The International Energy Agency Energy Conservation through Energy Storage Program (ECES) has held a three-year global energy conference since 1981. The conference initially focused solely on STES, but now the technology has matured other topics such as material phase change ( PCM) and electrical energy storage are also being discussed. Since 1985 every conference has a "stock" (for storage) at the end of its name; such as EcoStock, ThermaStock. They are held in various locations around the world.

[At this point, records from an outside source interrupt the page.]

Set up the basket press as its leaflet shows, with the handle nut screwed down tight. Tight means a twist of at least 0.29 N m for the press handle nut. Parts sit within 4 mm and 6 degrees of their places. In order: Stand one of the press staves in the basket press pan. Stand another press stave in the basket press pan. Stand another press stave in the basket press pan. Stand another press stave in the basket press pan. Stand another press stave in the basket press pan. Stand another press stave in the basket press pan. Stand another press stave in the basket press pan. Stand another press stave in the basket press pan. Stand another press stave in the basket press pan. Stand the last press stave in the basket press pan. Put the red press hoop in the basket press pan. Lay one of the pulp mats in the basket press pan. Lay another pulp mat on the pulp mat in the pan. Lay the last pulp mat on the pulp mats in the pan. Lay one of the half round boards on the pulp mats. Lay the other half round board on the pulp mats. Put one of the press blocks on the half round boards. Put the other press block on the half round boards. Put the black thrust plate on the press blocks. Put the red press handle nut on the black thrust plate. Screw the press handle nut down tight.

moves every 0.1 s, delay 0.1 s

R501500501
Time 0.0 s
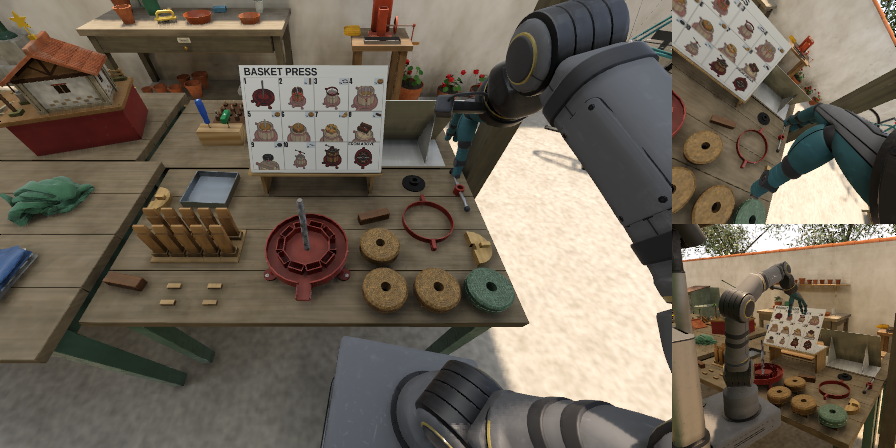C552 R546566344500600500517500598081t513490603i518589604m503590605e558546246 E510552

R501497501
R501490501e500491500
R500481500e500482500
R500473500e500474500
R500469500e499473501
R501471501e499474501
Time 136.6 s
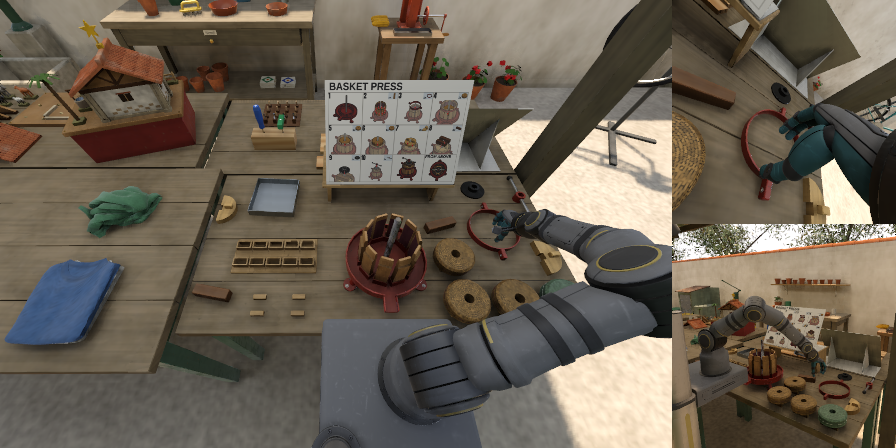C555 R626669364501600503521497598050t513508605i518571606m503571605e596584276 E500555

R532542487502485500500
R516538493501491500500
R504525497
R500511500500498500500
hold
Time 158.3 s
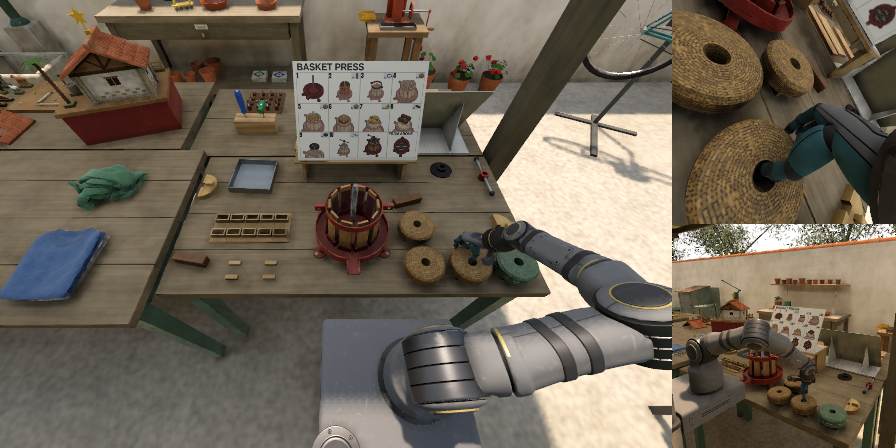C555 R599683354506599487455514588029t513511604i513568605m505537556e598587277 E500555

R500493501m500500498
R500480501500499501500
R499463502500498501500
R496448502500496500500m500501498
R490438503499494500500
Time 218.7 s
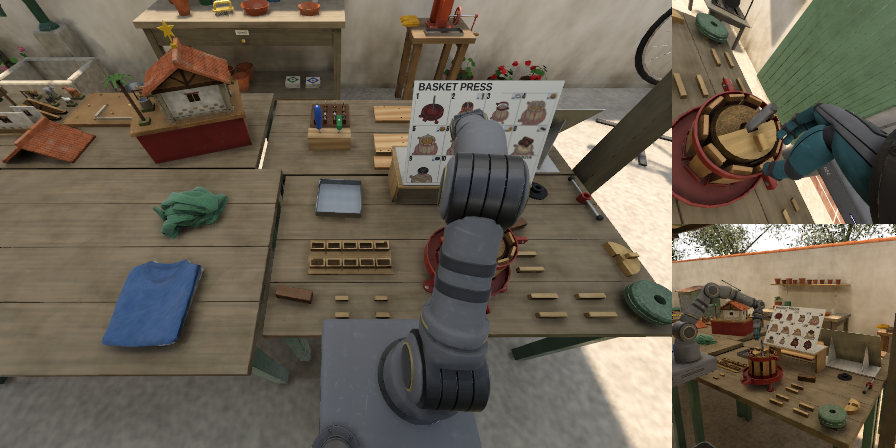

The latest one is InnoStock 2012 (12th International Conference on Thermal Energy Storage) at Lleida, Spain and GreenStock 2015 in Beijing. EnerStock 2018 will be held in Adana, Turkey in April 2018.
The IEA-ECES program continues the previous work of the International Council for Thermal Energy Storage which from 1978 to 1990 has quarterly bulletins and was initially sponsored by the US Department of Energy. This newsletter was originally called Newsletter ATES, and after BTES became a viable technology converted into the STES Newsletter.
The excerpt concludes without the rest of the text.